Brief background on the development of Stealth Addresses
Stealth addresses were first proposed on the Bitcoin Talk forum by user Bytecoin. The concept was further refined in the Cryptonote whitepaper and by Peter Todd which went on to be used in Monero. These formulations were very similar to the BIP-32 style of address generation. Later in 2014 a developer called rynomster/sdcoin proposed a further improvement to the scheme that he called the Dual-Key Stealth Address Protocol (DKSAP) that allowed for a separate scanning key and spending key. Since then there have been many variations of DKSAP proposed, but generally they only offer performance optimizations for certain scenarios or add an application-specific feature. For our application, DKSAP will do the job.
Dual-key Stealth Addresses
The Dual-key Stealth Address Protocol (DKSAP) uses two key-pairs for the recipient of a one-sided payment, \( A = a \cdot G \) and \( B = b \cdot G \). Where \( a \) is called the scan key and \( b \) is the spend key. A recipient will distribute the public keys out of band to receive one-sided payments.
The protocol that a sender will use to make a payment to the recipient is as follows:
- Sender generates a random nonce key-pair \( R = r \cdot G \).
- Sender calculates a ECDH shared secret \(c = H( r \cdot a \cdot G ) = H( a \cdot R) = H( r \cdot A) \), where \( H( \cdot ) \) is a cryptographic hash function.

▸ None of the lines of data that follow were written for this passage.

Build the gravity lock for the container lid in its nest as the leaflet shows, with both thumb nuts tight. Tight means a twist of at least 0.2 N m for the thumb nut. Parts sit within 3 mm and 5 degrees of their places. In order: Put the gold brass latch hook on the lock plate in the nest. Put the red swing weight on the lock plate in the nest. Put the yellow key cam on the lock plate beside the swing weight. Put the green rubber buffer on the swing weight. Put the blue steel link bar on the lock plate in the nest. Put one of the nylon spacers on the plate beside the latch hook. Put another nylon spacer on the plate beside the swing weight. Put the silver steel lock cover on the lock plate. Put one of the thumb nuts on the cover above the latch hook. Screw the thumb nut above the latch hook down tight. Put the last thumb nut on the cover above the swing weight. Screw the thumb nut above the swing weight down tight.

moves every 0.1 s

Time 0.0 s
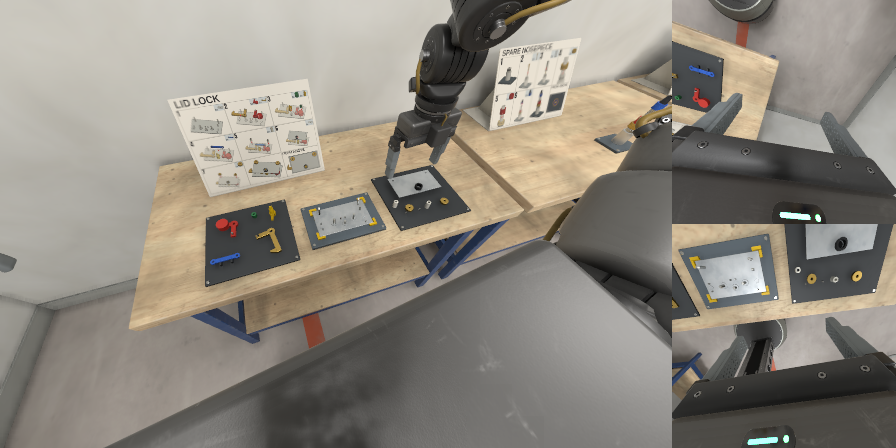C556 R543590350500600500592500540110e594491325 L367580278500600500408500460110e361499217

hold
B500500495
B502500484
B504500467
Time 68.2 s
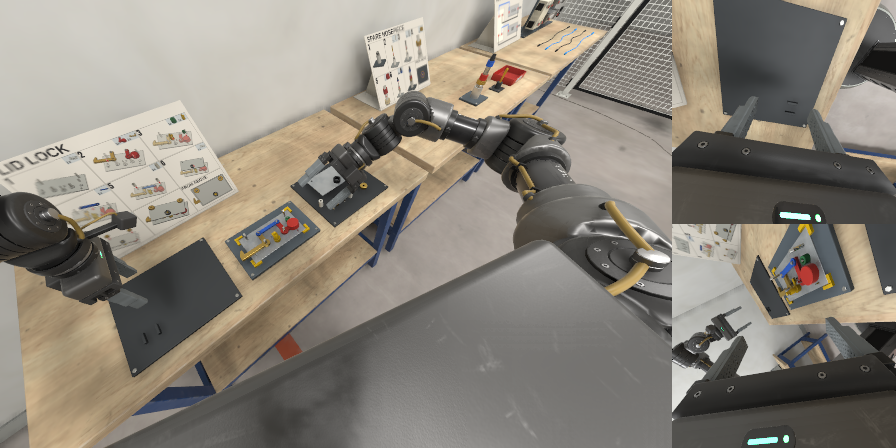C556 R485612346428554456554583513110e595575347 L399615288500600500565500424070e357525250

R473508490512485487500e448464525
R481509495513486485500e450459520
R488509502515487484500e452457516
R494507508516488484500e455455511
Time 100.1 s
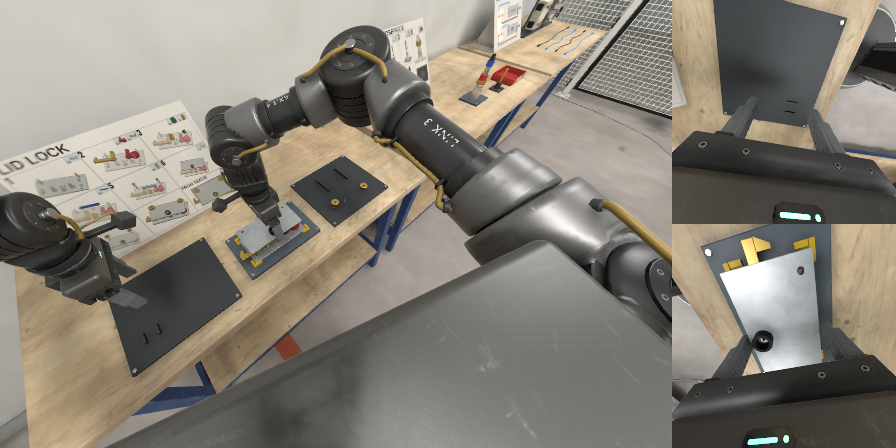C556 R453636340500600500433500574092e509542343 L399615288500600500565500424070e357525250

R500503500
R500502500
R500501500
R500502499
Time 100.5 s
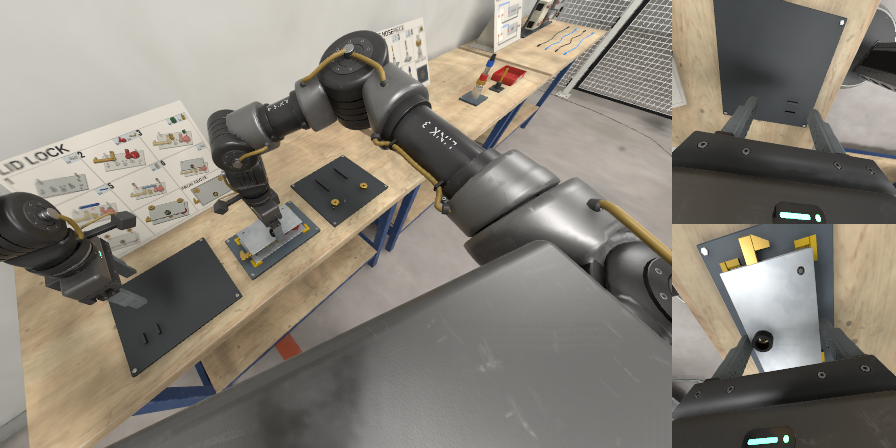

- The sender will then use \( K_S = c \cdot G + B \) as the last public key in the one-sided payment script.
- The sender includes \( R \) for the receiver but dropping it as it is not required during script execution.
This changes the script for a one-sided payment from
PushPubkey(K_S)
toPushPubkey(R) Drop PushPubkey(K_S)
.
The recipient will need to scan the blockchain for outputs that contain scripts of the one-sided payment form, and when one is found they will need to do the following:
- Extract the nonce \( R \) from the script.
- Use the public nonce to calculate the shared secret \(c = H( a \cdot R) \)
- Calculate \( K_S \) and check if it exists in the script.
- If it exists, the recipient can produce the script signature required using the private key calculated by \( c + b \). This private key can only be computed by the recipient using \( b \).
One of the benefits of the DKSAP is that the key used for scanning the blockchain, \( a \), does not enable one to calculate the private key required for spending the output. This means that a recipient can potentially outsource the scanning of the blockchain to a less trusted third-party by giving them just the scanning key \( a \) but retaining the secrecy of the spend key \( b \).